Ingredients
Scale
- 1 ½ cups all-purpose flour
- ½ cup granulated sugar
- 2 teaspoons baking powder
- ½ teaspoon salt
- ½ cup cold unsalted butter, cubed
- ½ cup peach jam or preserves
- 2 ripe peaches, peeled and sliced
- 1 teaspoon ground cinnamon
- 1 teaspoon vanilla extract
- 1 egg, beaten
- 1 tablespoon milk (optional, for brushing)
Instructions
- In a large mixing bowl, combine flour, sugar, baking powder, and salt. Cut in the cold butter until coarse crumbs form. Stir in vanilla extract and set aside.

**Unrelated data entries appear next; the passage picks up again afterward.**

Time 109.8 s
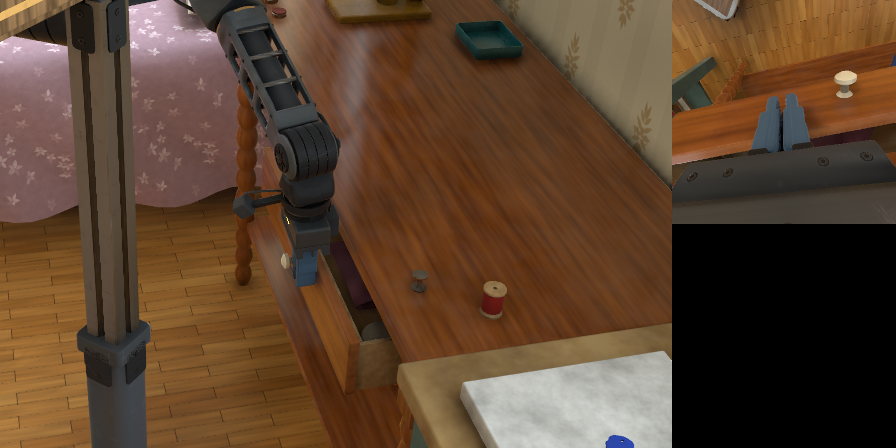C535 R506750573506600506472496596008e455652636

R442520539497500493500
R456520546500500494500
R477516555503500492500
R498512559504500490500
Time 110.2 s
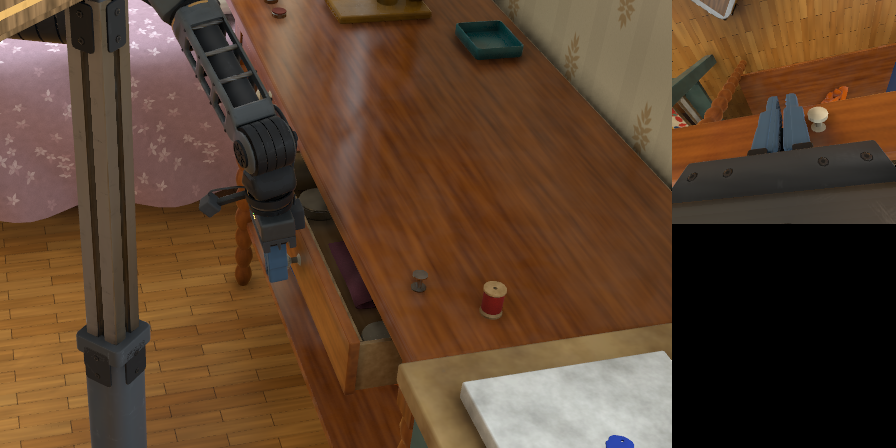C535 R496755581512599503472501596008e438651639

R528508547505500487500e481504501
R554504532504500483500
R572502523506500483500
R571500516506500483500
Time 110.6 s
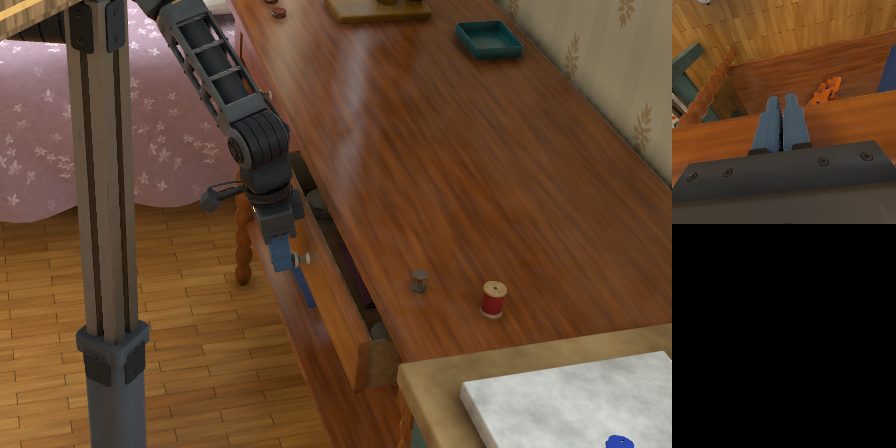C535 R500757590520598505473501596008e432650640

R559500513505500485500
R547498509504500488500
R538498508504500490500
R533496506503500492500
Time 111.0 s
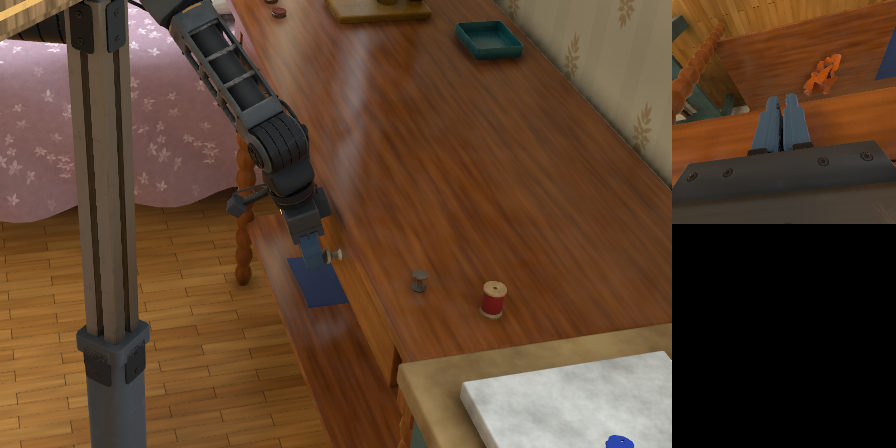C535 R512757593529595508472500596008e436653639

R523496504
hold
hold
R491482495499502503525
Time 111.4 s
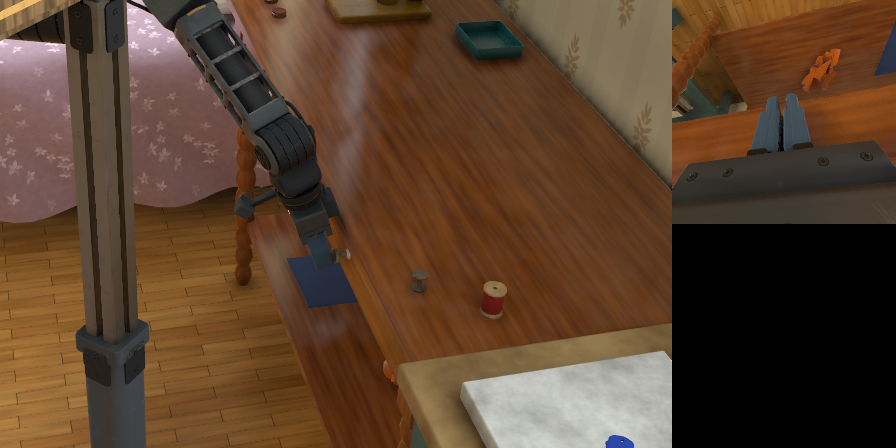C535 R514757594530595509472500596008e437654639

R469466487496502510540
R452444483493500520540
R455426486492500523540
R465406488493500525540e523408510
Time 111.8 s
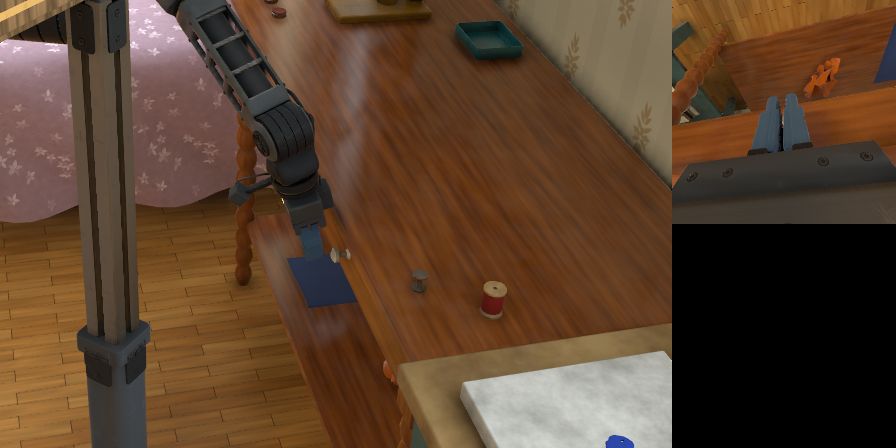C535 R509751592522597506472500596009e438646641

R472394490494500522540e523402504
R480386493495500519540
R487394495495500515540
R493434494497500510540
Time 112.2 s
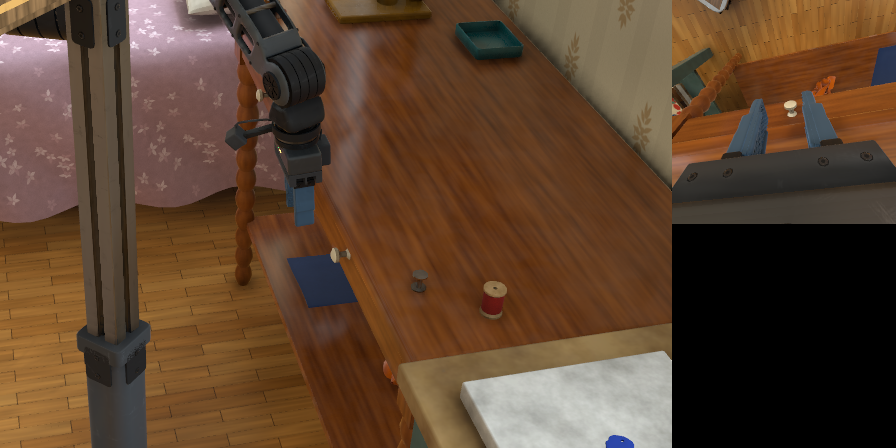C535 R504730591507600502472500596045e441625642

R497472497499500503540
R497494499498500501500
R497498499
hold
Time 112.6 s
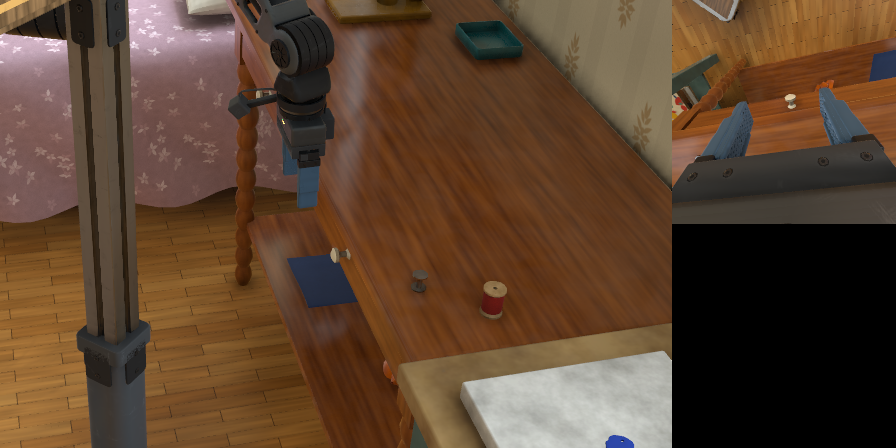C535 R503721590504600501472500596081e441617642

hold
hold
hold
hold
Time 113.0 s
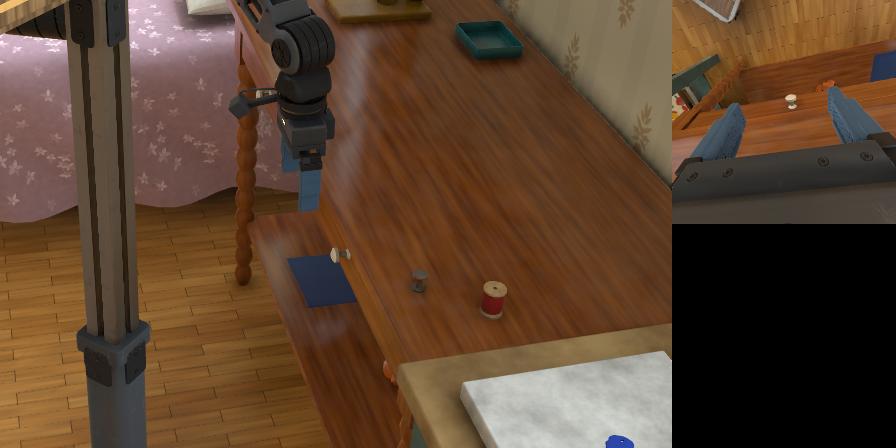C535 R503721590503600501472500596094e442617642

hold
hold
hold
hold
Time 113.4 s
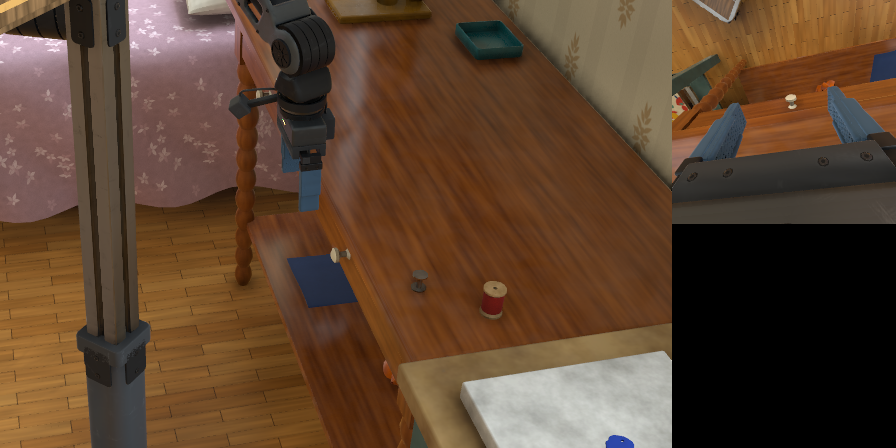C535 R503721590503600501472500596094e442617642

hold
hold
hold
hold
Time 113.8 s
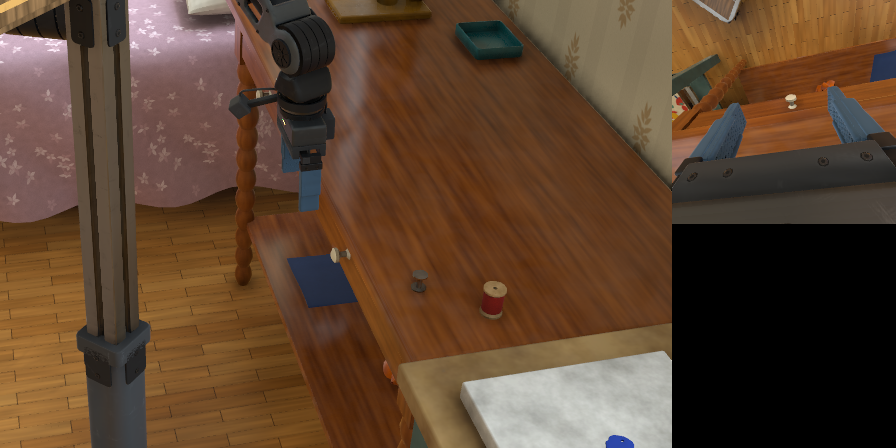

- Mix sliced peaches with cinnamon and sugar. Spread peach jam in muffin cups or on dough, then layer with peaches.
- Roll dough into a rectangle about ¼ inch thick. Spread remaining peach jam over the dough. Roll into a log and cut into 8 slices.
- Place slices into greased muffin tin, cut side up. Brush with egg wash and milk. Bake at 375°F (190°C) for 20-25 minutes until golden brown and puffy.
Notes
- Ensure peaches are ripe for maximum flavor. Fresh peaches are preferred, but canned peaches work if drained thoroughly.
- For a gluten-free version, substitute all-purpose flour with gluten-free baking flour blend.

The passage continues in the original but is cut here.